On Wednesday, peers also rejected amendment 425, tabled by Baroness Stroud, which would have reinstated in-person consultations with a medical professional before abortion pills can be prescribed.

Under the current law it is legal to take the pills at home if a woman is fewer than 10 weeks pregnant.

But the Lords rejected the bid to move back to compulsory in-person consultations by 191 votes to 119, majority 72.

The ‘pills by post’ scheme allows women to access abortion medication without seeing a doctor | GETTY

Parliament’s upper chamber also backed a move to pardon women who have previously been convicted of terminating their own pregnancy.

Peers supported this by 180 votes to 58, majority 122.

Writing for GB News yesterday, former Health Minister Maria Caulfield said that passing the amendment would mean “infanticide… would become possible with no legal consequence”.

She also warned that “our society will be damaged and its moral credibility greatly diminished” by the move.

While Catherine Robinson, spokeswoman for pro-life group Right to Life, said the “abortion up to birth” clause is “one of the most extreme pieces of legislation ever to pass the House of Commons and the House of Lords”.

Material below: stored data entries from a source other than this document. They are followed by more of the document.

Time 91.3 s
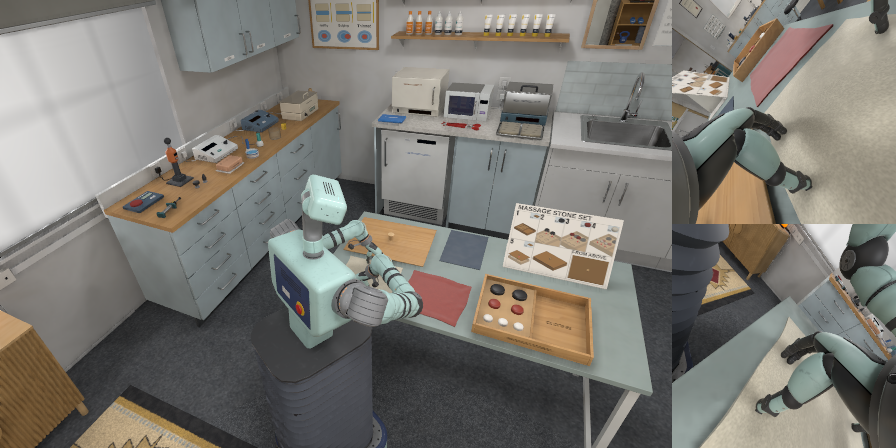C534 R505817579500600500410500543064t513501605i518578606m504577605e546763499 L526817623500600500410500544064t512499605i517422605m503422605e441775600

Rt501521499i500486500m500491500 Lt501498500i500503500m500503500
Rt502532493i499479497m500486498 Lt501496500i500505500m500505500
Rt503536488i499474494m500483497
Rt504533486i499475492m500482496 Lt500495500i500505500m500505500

“It is a travesty that such an enormous and terrible legislative change, which will directly endanger the lives of unborn babies well beyond the point at which they would be able to survive outside the womb, as well as the lives of their mothers, has been allowed to happen,” she added.

“There is no public appetite for this change, and it was not part of the Government’s manifesto.”

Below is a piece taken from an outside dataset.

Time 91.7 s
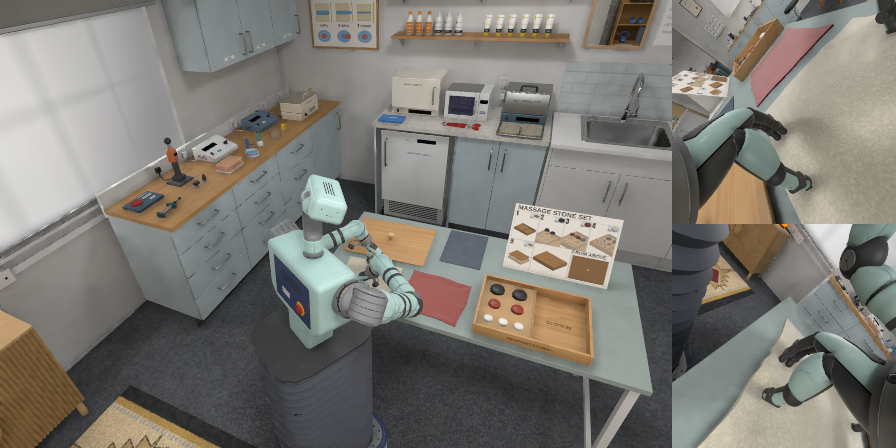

Abortion in England and Wales currently remains a criminal offence but is legal with an authorised provider up to 24 weeks, with very limited circumstances allowing one after this time, such as when the mother’s life is at risk or the child would be born with a severe disability.

Under the amendment voted through in the Commons last year, it would remain the case that medics or others who facilitate an abortion after the 24-week time limit could still face prosecution if the change becomes law.